If I were to make a list of celebrity best friends I would love to have (after Oprah obviously), Warren Buffet would definitely make the cut. If you don’t know who he is, he’s this crazy smart investor who happens to be worth $143 BILLION. But that’s not what makes him so delightful.
He is a super simple, down to earth guy, who lives in Nebraska in a home he bought for less than $200K like 40 years ago. He is known for his love of McDonald’s and Diet Coke, and says just because something is expensive, that doesn’t equal the joy it brings you. He drives a Taurus because he likes it. You can see why he is fabulous.
The $1 MLLION CHALLENGE
In 2008, Warren Buffet issued a challenge to hedge fund money managers (you know, the people who get paid serious bank to invest other people’s $$$ with the hopes they can make crazy high returns). Anyone that can beat his VERY SIMPLE recommendation, would make $1M. His bet was that all their fancy picks with their fancy costs, will not outperform the S&P 500. And guess what? He was right. And won.** (If you don’t know what the S&P 500 is, it’s 500 of the largest publicly traded companies in the US. Essentially, he was saying no matter what you pick, it’s not going to do better than the combined strength, and also diversification of the top 500 companies).

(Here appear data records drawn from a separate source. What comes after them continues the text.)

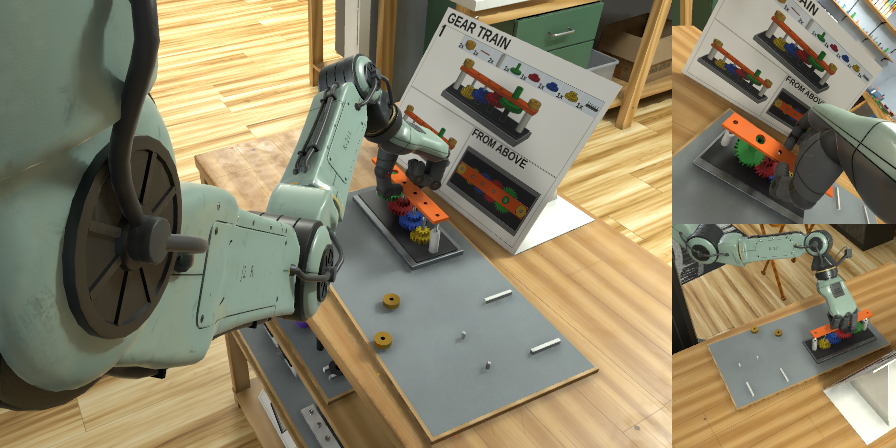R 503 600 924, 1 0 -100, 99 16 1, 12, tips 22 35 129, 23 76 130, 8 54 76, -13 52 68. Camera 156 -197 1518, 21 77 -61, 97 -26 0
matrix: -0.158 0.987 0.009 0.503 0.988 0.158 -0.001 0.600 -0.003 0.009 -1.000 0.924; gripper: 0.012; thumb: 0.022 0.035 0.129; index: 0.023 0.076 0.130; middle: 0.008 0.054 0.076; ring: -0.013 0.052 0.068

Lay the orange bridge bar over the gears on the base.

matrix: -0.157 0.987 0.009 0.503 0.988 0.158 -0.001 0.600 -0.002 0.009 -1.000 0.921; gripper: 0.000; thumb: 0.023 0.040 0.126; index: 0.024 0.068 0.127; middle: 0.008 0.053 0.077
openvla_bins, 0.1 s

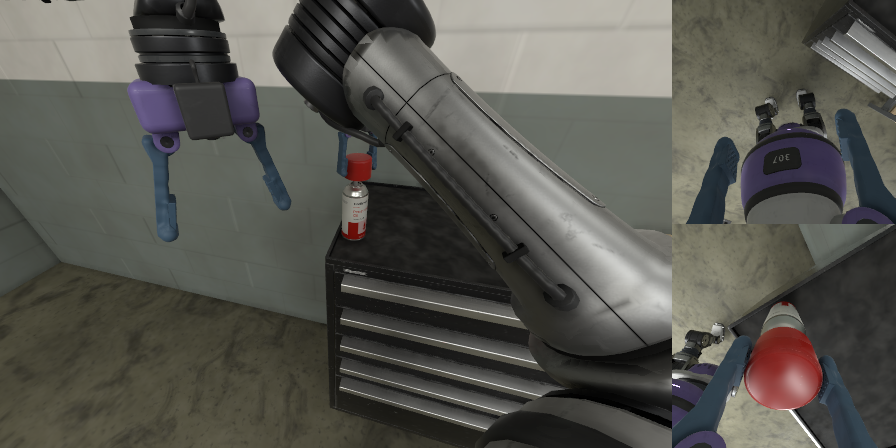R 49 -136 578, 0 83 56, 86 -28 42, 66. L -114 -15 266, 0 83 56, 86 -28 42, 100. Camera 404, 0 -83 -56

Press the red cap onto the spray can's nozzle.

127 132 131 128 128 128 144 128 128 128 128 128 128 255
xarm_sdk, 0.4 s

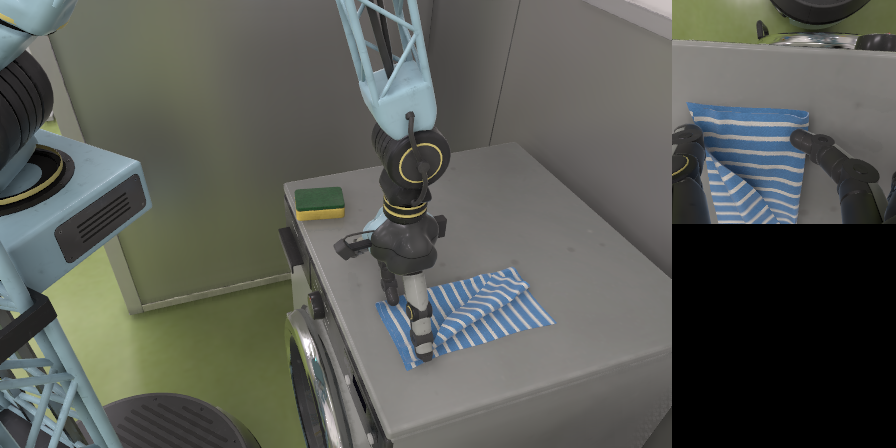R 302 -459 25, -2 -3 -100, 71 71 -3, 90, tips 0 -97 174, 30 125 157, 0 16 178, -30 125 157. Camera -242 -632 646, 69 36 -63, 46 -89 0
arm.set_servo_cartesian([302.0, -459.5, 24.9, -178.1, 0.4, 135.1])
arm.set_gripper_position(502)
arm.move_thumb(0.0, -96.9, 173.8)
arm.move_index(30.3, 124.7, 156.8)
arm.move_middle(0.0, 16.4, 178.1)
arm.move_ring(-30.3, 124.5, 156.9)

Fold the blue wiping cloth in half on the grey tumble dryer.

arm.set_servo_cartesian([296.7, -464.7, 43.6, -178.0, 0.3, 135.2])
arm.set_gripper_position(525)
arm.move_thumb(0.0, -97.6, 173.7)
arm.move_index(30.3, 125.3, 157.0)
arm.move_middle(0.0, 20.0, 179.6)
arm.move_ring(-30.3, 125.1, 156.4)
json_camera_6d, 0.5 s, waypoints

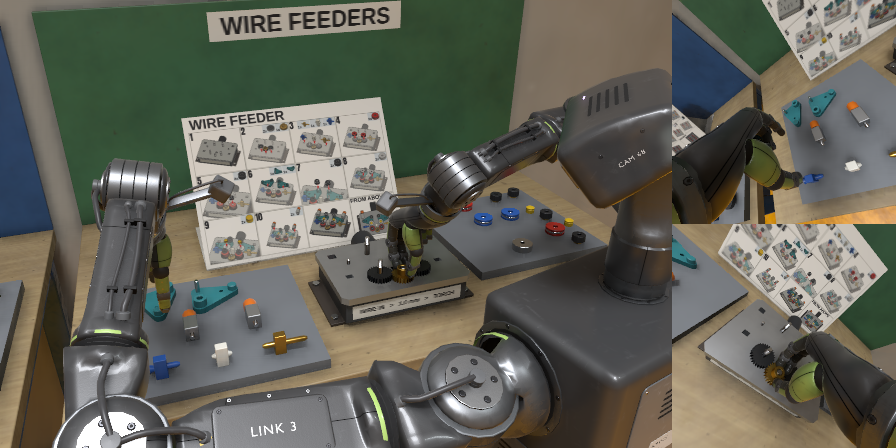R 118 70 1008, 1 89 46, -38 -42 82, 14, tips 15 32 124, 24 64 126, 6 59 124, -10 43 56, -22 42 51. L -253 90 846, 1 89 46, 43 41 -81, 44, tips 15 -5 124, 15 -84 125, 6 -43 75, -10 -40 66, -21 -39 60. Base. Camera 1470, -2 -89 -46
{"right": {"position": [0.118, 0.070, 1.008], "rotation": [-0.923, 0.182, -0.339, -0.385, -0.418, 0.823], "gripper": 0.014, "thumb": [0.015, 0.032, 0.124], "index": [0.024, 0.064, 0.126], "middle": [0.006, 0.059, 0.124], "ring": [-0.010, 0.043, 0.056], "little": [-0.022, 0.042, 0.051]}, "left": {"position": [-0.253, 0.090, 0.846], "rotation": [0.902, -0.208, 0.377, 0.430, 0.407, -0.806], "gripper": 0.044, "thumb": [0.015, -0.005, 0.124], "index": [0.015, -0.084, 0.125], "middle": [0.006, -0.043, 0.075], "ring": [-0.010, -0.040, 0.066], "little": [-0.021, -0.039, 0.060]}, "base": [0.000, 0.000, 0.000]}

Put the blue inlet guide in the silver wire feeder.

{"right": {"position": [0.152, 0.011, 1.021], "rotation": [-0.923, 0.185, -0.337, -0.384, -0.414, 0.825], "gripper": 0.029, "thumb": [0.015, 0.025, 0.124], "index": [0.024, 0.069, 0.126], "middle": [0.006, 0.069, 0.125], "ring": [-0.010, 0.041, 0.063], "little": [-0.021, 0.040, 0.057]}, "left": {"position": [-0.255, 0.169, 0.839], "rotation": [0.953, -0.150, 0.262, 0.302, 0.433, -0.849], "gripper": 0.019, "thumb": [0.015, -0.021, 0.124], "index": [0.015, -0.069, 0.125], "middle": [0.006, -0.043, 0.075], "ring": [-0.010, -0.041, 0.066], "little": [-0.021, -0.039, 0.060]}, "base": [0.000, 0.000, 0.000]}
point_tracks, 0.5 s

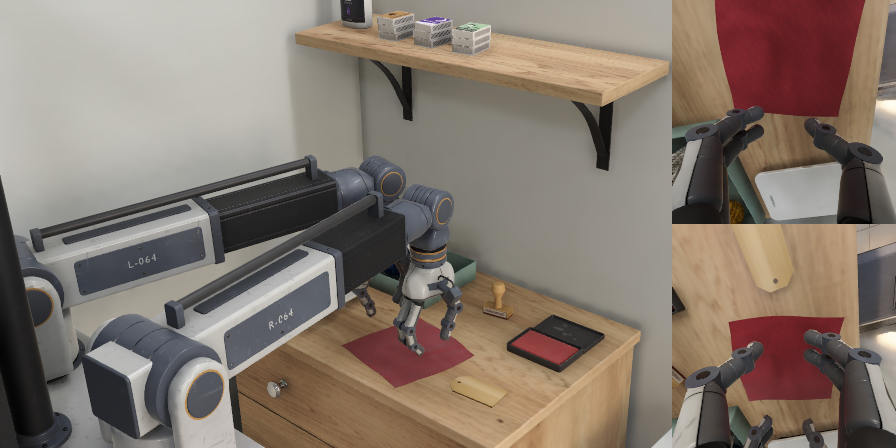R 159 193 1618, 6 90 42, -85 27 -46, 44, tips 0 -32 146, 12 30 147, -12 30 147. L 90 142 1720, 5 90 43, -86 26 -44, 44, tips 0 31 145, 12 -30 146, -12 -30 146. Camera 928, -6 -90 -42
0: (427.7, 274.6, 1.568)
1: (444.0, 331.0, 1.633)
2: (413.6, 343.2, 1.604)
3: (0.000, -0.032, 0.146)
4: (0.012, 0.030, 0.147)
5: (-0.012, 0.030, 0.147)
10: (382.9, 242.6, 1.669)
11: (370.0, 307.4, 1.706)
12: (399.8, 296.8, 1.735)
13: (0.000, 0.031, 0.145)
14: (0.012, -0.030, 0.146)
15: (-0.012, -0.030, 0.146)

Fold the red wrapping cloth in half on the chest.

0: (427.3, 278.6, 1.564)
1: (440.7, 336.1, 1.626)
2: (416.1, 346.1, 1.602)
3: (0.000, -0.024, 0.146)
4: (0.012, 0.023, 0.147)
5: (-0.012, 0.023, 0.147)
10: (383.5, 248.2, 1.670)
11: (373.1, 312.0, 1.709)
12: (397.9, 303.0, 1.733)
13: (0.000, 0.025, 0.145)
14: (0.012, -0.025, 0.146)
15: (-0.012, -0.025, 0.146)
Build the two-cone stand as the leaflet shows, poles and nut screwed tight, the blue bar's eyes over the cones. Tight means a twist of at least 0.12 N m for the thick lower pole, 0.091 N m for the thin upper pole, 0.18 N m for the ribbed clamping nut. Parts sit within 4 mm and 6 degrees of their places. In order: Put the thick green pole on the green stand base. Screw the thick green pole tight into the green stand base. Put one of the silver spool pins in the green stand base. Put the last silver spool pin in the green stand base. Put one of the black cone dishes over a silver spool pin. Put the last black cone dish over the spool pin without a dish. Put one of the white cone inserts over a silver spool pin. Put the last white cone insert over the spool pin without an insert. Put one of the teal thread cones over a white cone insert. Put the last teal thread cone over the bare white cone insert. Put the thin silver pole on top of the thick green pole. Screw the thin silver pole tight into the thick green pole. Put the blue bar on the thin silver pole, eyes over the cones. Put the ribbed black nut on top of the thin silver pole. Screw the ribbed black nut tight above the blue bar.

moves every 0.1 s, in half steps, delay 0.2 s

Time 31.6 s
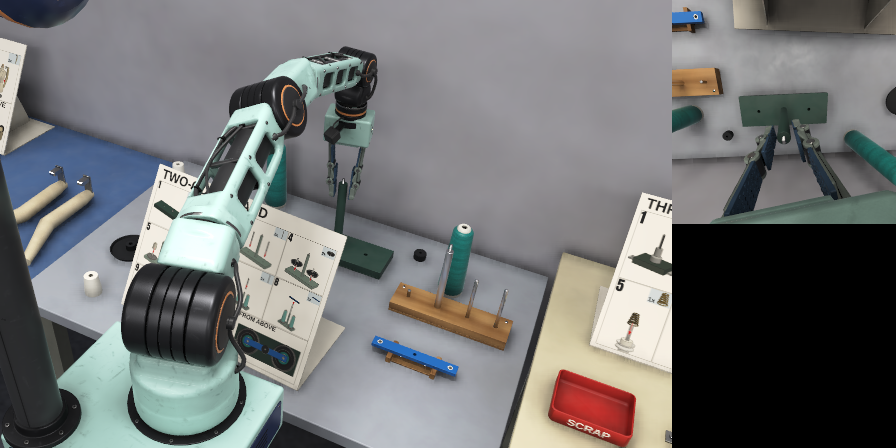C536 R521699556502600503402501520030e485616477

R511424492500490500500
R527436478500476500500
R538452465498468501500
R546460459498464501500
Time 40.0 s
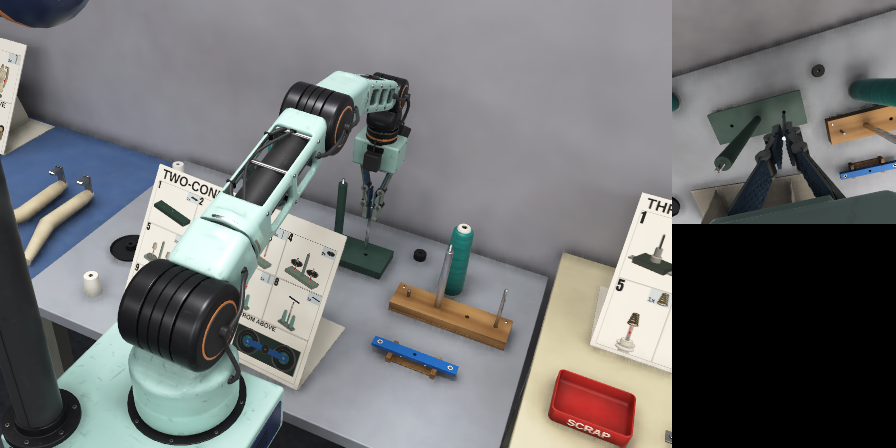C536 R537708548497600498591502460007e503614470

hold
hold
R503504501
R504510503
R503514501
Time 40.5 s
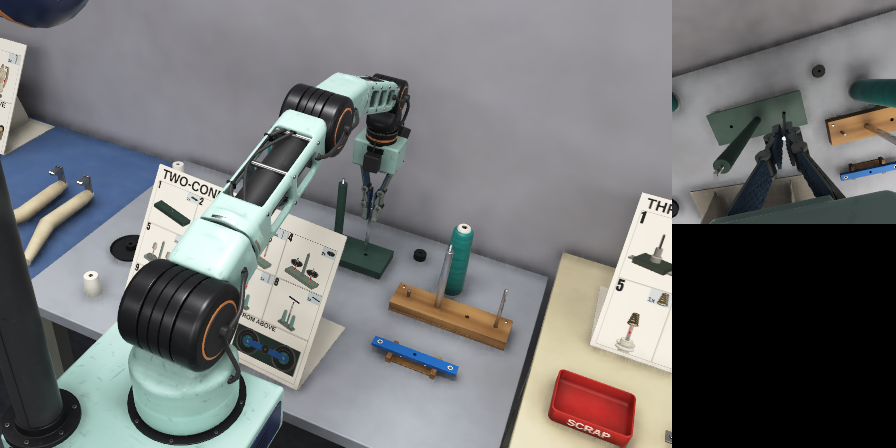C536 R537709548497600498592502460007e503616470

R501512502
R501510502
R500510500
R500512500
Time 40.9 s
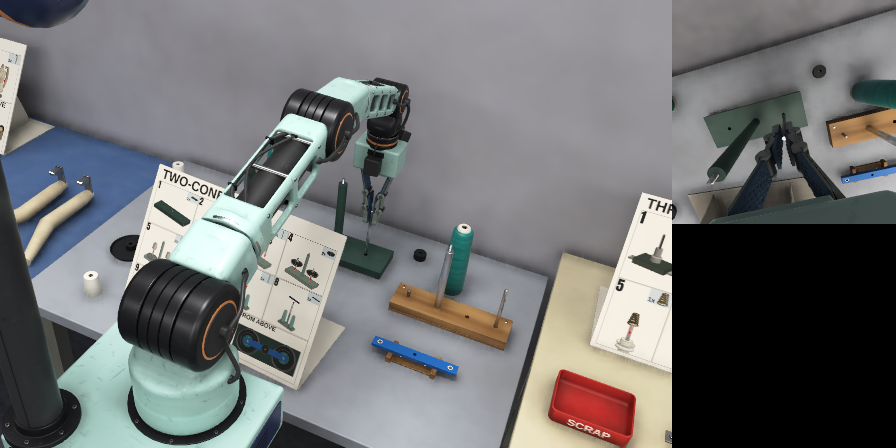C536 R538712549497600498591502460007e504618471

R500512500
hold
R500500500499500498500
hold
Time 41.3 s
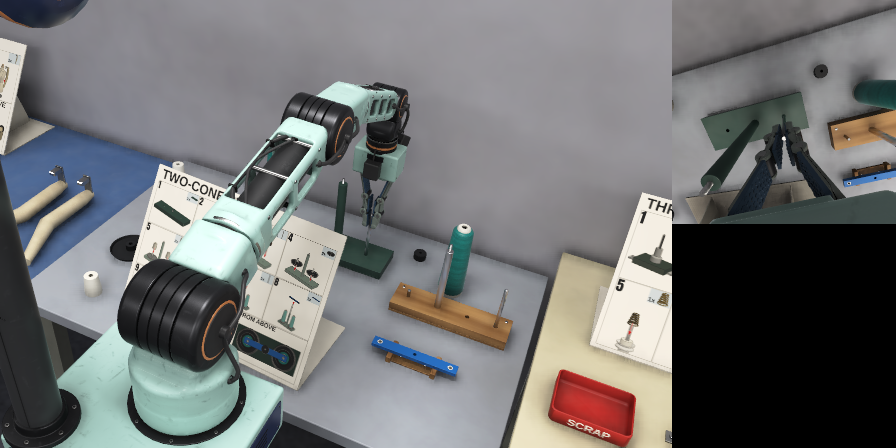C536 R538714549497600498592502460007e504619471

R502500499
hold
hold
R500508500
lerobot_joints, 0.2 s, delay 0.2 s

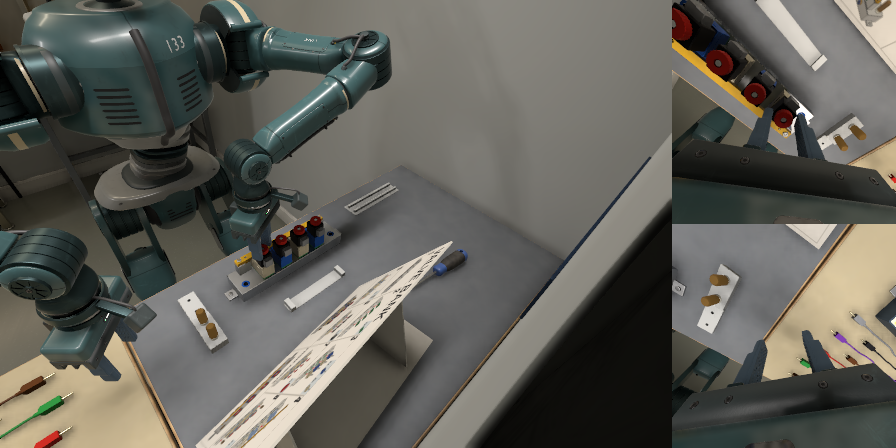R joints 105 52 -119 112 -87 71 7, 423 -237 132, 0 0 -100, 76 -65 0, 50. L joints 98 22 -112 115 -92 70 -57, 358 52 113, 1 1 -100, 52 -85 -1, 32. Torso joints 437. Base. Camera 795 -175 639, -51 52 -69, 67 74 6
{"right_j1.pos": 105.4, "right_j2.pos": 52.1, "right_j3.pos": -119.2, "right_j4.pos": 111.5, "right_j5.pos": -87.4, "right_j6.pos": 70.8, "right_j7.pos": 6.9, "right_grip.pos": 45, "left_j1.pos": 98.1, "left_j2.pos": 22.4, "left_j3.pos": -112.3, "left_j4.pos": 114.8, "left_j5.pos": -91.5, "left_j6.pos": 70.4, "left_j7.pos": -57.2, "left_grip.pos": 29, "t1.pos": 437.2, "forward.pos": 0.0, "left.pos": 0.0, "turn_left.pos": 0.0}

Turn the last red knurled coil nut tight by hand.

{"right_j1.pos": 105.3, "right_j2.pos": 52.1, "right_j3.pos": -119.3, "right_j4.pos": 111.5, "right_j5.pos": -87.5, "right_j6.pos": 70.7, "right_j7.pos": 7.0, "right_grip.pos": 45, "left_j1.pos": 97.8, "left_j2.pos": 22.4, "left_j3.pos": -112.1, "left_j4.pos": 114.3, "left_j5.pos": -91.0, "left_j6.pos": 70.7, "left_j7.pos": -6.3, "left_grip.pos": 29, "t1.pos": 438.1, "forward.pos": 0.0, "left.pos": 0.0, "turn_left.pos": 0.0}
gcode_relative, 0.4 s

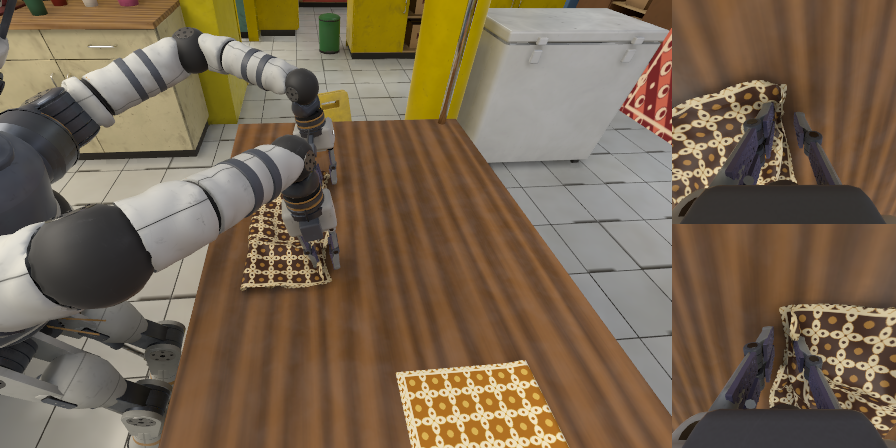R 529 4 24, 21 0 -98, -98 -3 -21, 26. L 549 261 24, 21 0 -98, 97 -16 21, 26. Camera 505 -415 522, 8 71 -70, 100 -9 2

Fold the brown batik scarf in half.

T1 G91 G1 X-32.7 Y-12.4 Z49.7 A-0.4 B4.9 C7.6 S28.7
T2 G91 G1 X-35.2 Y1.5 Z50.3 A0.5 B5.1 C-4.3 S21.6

WHAT IS HIS #1 RECOMMENDATION FOR INVESTING?
Index Funds in the S&P 500. Buffet invested in a Vanguard fund (VFIAX) which has a cost of .04% and delivered a return of 125% over 10 years. During the same period, the funds he beat, ranged from 2.8%-87.7%.
Warren has said repeatedly, that the single thing people can invest in is low-cost index funds in the S&P 500. Why does that matter? If you invest in a low-cost index funds, the fees you pay could be around the .04% level (similar to the fund I just used as an example). If you have $100,000 invested, that’s $40 in fees per year. Many money managers typically take 1%. If you go with the money manager @ 1% that $40 fee becomes $1,000. And you pay that every year! It’s a HUGE difference that can really add up and affect your long-term earnings.
IF YOU HAVE $$$ YOU WANT TO INVEST:
*Try investing in index funds (index funds are a type of mutual funds-essentially you are investing in a group of stocks versus just one, which mitigates risk). Personally, I never invest anymore in single stocks. I made one smart move (Boeing after 9/11), and the rest not as smart. Individual stocks are much harder to consistently deliver high returns. It’s like putting all your eggs in one basket, versus mitigating risk and spreading it out.
*I love Vanguard (my first choice) and Fidelity (second choice). I use them both personally and have for over 20 years. Even if you have zero money invested right now, you can go to vanguard.com, search mutual funds, and sort by index. You can then see tons of funds listed, how much they charge, minimum investment, and performance. Everything is right there for you.
*It’s important when looking at your funds to look at the “expense ratio.” This is listed by EVERY fund, and will tell you what you are paying. Anything around .04% is extremely good.
Finally-as you probably already know, money you invest in the market, is not guaranteed (like a bank for example) but you will also NEVER make the returns in a bank that you can in the stock market. (The stock market average return is 10% over the last 30 years, and 8% if you consider inflation). Investing doesn’t have to be hard if you stick to the basics-which is what Warren recommends, and also does himself.
P.S. And if you weren’t already impressed, Warren donated the winning money to a charity. Because that’s the kind of guy he is.